Dari sisi pemerintah, Imam Rusdi Hidayat dari Dinas Pariwisata Kaltim menyatakan bahwa ekowisata diarahkan untuk melibatkan masyarakat lokal dalam pengelolaan wisata demi meningkatkan kesejahteraan dan melestarikan budaya serta lingkungan.

“Kaltim punya potensi ekowisata dari pegunungan sampai laut. Mulai dari Gunung Boga di Paser, karst Sangkulirang, hingga wisata sungai dan hutan di Hulu Mahakam,” jelasnya.
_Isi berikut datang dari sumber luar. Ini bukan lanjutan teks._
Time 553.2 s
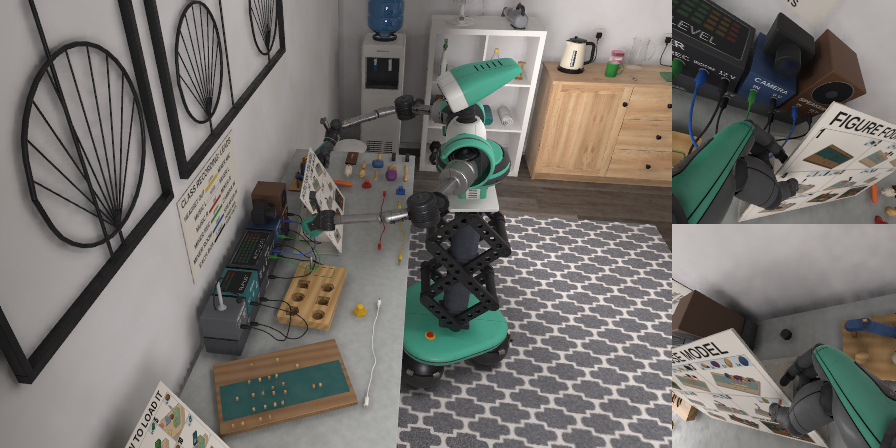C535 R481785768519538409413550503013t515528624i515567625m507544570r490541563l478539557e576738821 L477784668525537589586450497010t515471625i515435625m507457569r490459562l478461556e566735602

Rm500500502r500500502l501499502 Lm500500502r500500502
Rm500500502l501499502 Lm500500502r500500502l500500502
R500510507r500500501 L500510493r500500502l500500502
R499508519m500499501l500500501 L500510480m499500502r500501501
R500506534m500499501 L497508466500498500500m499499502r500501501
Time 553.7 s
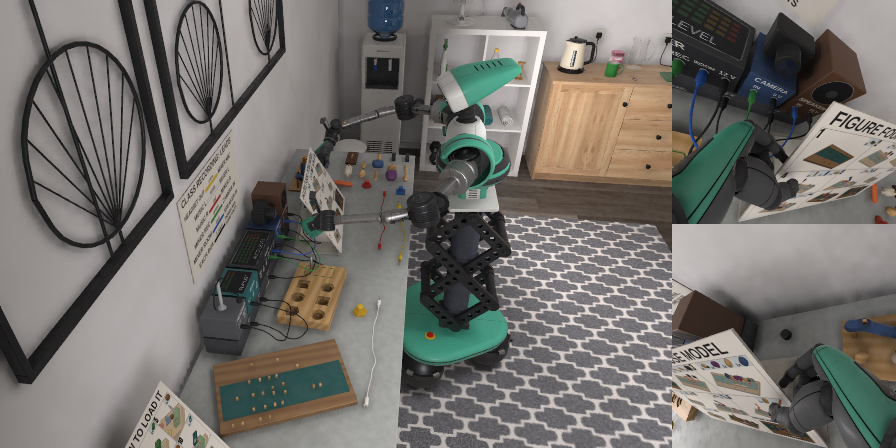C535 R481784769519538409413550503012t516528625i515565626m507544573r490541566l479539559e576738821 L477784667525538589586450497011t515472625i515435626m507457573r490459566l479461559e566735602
Meski begitu, tantangan utama pengembangan pariwisata adalah akses ke destinasi yang masih sulit dijangkau dan minim infrastruktur. Oleh karena itu, strategi ke depan meliputi peningkatan kualitas jalan, sarana transportasi, fasilitas pendukung, dan atraksi yang menarik bagi wisatawan.